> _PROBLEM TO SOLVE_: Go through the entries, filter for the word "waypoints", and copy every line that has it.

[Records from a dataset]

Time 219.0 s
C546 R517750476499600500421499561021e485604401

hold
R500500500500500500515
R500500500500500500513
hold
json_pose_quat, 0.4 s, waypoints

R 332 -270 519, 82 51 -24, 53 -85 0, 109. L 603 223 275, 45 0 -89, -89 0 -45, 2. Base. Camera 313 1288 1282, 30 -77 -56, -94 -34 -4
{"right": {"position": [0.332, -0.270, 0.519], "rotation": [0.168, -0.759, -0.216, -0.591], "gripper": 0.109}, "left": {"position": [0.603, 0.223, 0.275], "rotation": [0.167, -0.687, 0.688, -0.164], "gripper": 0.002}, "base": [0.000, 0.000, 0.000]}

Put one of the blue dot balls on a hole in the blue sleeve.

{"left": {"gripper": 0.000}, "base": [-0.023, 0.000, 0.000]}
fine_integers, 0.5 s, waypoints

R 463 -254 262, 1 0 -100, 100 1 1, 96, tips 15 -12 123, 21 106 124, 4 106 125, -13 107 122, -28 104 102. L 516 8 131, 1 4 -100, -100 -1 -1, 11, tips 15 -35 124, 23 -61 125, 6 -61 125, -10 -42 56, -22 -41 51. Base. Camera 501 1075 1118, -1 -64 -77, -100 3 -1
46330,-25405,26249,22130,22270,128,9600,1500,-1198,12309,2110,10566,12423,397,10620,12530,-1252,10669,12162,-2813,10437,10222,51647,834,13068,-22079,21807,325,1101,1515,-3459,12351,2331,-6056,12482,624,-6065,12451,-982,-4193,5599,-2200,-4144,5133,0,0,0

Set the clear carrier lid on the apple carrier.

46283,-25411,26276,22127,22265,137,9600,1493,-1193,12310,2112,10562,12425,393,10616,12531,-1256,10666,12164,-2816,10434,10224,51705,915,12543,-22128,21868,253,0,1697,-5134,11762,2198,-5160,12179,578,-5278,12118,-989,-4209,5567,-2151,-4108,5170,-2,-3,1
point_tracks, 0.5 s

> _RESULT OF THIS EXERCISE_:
json_pose_quat, 0.4 s, waypoints
fine_integers, 0.5 s, waypoints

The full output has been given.